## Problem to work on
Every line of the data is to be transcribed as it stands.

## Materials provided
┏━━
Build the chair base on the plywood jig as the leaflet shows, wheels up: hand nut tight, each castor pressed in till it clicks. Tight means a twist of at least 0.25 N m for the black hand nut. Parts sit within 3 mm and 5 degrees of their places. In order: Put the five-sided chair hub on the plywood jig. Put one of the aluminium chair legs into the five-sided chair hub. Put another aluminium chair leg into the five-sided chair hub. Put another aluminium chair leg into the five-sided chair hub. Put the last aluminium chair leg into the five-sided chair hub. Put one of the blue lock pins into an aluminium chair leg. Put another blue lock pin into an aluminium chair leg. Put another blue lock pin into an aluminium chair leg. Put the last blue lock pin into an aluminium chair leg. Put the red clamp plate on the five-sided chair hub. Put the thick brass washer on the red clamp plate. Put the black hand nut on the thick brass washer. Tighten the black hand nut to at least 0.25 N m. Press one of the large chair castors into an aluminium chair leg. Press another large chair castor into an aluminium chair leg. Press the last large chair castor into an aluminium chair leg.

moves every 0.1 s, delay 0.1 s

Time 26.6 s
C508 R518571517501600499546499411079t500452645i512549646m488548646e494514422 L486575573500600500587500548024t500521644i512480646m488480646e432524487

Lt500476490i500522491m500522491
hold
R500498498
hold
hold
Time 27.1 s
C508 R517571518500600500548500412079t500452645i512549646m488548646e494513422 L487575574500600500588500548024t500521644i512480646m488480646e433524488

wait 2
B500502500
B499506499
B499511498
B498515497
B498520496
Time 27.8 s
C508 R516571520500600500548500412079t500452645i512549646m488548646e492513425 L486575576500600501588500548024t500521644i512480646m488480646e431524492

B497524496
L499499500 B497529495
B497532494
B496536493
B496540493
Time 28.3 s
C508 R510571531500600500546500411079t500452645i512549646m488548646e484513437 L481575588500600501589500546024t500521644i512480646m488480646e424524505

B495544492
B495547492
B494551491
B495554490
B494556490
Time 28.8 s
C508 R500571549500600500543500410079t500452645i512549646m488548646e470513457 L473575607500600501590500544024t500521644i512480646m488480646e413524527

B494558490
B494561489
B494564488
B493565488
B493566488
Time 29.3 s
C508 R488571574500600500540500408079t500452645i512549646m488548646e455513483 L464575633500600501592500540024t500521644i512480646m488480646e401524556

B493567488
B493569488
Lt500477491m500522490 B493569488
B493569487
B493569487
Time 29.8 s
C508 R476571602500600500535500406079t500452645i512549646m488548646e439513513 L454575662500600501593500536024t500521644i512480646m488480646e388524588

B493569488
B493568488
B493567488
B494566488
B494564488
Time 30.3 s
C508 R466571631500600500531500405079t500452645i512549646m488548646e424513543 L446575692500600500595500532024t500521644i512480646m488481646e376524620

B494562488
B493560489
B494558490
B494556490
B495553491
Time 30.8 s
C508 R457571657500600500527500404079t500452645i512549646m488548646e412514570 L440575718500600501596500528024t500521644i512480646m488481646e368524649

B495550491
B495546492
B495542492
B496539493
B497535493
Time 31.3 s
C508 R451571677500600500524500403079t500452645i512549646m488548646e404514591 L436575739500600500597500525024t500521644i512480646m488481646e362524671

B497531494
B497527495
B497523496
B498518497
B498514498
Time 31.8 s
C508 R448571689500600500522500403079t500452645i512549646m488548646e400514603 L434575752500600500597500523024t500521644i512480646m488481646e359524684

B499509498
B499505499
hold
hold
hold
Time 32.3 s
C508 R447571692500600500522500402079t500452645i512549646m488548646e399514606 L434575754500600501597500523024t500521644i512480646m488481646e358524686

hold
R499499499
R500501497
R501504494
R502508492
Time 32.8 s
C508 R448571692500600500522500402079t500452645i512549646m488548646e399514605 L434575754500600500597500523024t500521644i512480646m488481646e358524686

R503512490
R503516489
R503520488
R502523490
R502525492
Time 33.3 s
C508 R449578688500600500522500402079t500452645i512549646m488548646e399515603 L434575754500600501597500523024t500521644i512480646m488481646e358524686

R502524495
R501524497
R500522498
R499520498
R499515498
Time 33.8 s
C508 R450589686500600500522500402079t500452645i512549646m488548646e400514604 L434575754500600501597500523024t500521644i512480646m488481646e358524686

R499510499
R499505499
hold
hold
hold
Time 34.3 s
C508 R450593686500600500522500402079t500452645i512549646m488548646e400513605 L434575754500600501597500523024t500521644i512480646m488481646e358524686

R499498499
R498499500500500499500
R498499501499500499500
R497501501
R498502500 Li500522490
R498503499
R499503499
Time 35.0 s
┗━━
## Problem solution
Build the chair base on the plywood jig as the leaflet shows, wheels up: hand nut tight, each castor pressed in till it clicks. Tight means a twist of at least 0.25 N m for the black hand nut. Parts sit within 3 mm and 5 degrees of their places. In order: Put the five-sided chair hub on the plywood jig. Put one of the aluminium chair legs into the five-sided chair hub. Put another aluminium chair leg into the five-sided chair hub. Put another aluminium chair leg into the five-sided chair hub. Put the last aluminium chair leg into the five-sided chair hub. Put one of the blue lock pins into an aluminium chair leg. Put another blue lock pin into an aluminium chair leg. Put another blue lock pin into an aluminium chair leg. Put the last blue lock pin into an aluminium chair leg. Put the red clamp plate on the five-sided chair hub. Put the thick brass washer on the red clamp plate. Put the black hand nut on the thick brass washer. Tighten the black hand nut to at least 0.25 N m. Press one of the large chair castors into an aluminium chair leg. Press another large chair castor into an aluminium chair leg. Press the last large chair castor into an aluminium chair leg.

moves every 0.1 s, delay 0.1 s

Time 26.6 s
C508 R518571517501600499546499411079t500452645i512549646m488548646e494514422 L486575573500600500587500548024t500521644i512480646m488480646e432524487

Lt500476490i500522491m500522491
hold
R500498498
hold
hold
Time 27.1 s
C508 R517571518500600500548500412079t500452645i512549646m488548646e494513422 L487575574500600500588500548024t500521644i512480646m488480646e433524488

wait 2
B500502500
B499506499
B499511498
B498515497
B498520496
Time 27.8 s
C508 R516571520500600500548500412079t500452645i512549646m488548646e492513425 L486575576500600501588500548024t500521644i512480646m488480646e431524492

B497524496
L499499500 B497529495
B497532494
B496536493
B496540493
Time 28.3 s
C508 R510571531500600500546500411079t500452645i512549646m488548646e484513437 L481575588500600501589500546024t500521644i512480646m488480646e424524505

B495544492
B495547492
B494551491
B495554490
B494556490
Time 28.8 s
C508 R500571549500600500543500410079t500452645i512549646m488548646e470513457 L473575607500600501590500544024t500521644i512480646m488480646e413524527

B494558490
B494561489
B494564488
B493565488
B493566488
Time 29.3 s
C508 R488571574500600500540500408079t500452645i512549646m488548646e455513483 L464575633500600501592500540024t500521644i512480646m488480646e401524556

B493567488
B493569488
Lt500477491m500522490 B493569488
B493569487
B493569487
Time 29.8 s
C508 R476571602500600500535500406079t500452645i512549646m488548646e439513513 L454575662500600501593500536024t500521644i512480646m488480646e388524588

B493569488
B493568488
B493567488
B494566488
B494564488
Time 30.3 s
C508 R466571631500600500531500405079t500452645i512549646m488548646e424513543 L446575692500600500595500532024t500521644i512480646m488481646e376524620

B494562488
B493560489
B494558490
B494556490
B495553491
Time 30.8 s
C508 R457571657500600500527500404079t500452645i512549646m488548646e412514570 L440575718500600501596500528024t500521644i512480646m488481646e368524649

B495550491
B495546492
B495542492
B496539493
B497535493
Time 31.3 s
C508 R451571677500600500524500403079t500452645i512549646m488548646e404514591 L436575739500600500597500525024t500521644i512480646m488481646e362524671

B497531494
B497527495
B497523496
B498518497
B498514498
Time 31.8 s
C508 R448571689500600500522500403079t500452645i512549646m488548646e400514603 L434575752500600500597500523024t500521644i512480646m488481646e359524684

B499509498
B499505499
hold
hold
hold
Time 32.3 s
C508 R447571692500600500522500402079t500452645i512549646m488548646e399514606 L434575754500600501597500523024t500521644i512480646m488481646e358524686

hold
R499499499
R500501497
R501504494
R502508492
Time 32.8 s
C508 R448571692500600500522500402079t500452645i512549646m488548646e399514605 L434575754500600500597500523024t500521644i512480646m488481646e358524686

R503512490
R503516489
R503520488
R502523490
R502525492
Time 33.3 s
C508 R449578688500600500522500402079t500452645i512549646m488548646e399515603 L434575754500600501597500523024t500521644i512480646m488481646e358524686

R502524495
R501524497
R500522498
R499520498
R499515498
Time 33.8 s
C508 R450589686500600500522500402079t500452645i512549646m488548646e400514604 L434575754500600501597500523024t500521644i512480646m488481646e358524686

R499510499
R499505499
hold
hold
hold
Time 34.3 s
C508 R450593686500600500522500402079t500452645i512549646m488548646e400513605 L434575754500600501597500523024t500521644i512480646m488481646e358524686

R499498499
R498499500500500499500
R498499501499500499500
R497501501
R498502500 Li500522490
R498503499
R499503499
Time 35.0 s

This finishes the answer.